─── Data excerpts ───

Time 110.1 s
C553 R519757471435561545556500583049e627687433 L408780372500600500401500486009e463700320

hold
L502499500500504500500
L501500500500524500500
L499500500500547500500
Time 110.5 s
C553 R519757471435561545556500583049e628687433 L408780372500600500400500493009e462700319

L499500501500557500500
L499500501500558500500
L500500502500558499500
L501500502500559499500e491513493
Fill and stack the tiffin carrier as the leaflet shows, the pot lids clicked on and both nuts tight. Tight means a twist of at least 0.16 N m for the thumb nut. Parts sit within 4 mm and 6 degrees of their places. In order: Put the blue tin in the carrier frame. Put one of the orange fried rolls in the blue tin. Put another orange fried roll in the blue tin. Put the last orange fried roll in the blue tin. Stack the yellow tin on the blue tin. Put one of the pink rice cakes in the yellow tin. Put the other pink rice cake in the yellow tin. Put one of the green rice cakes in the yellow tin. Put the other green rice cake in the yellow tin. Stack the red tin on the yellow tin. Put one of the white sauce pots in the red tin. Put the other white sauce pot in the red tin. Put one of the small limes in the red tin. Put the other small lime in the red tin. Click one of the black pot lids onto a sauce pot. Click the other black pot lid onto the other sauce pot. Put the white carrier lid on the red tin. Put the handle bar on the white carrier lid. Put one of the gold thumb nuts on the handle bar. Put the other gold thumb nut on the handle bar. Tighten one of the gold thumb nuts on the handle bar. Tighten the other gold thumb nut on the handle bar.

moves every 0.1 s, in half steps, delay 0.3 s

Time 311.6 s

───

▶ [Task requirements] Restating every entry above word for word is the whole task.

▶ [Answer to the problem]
Time 110.1 s
C553 R519757471435561545556500583049e627687433 L408780372500600500401500486009e463700320

hold
L502499500500504500500
L501500500500524500500
L499500500500547500500
Time 110.5 s
C553 R519757471435561545556500583049e628687433 L408780372500600500400500493009e462700319

L499500501500557500500
L499500501500558500500
L500500502500558499500
L501500502500559499500e491513493
Fill and stack the tiffin carrier as the leaflet shows, the pot lids clicked on and both nuts tight. Tight means a twist of at least 0.16 N m for the thumb nut. Parts sit within 4 mm and 6 degrees of their places. In order: Put the blue tin in the carrier frame. Put one of the orange fried rolls in the blue tin. Put another orange fried roll in the blue tin. Put the last orange fried roll in the blue tin. Stack the yellow tin on the blue tin. Put one of the pink rice cakes in the yellow tin. Put the other pink rice cake in the yellow tin. Put one of the green rice cakes in the yellow tin. Put the other green rice cake in the yellow tin. Stack the red tin on the yellow tin. Put one of the white sauce pots in the red tin. Put the other white sauce pot in the red tin. Put one of the small limes in the red tin. Put the other small lime in the red tin. Click one of the black pot lids onto a sauce pot. Click the other black pot lid onto the other sauce pot. Put the white carrier lid on the red tin. Put the handle bar on the white carrier lid. Put one of the gold thumb nuts on the handle bar. Put the other gold thumb nut on the handle bar. Tighten one of the gold thumb nuts on the handle bar. Tighten the other gold thumb nut on the handle bar.

moves every 0.1 s, in half steps, delay 0.3 s

Time 311.6 s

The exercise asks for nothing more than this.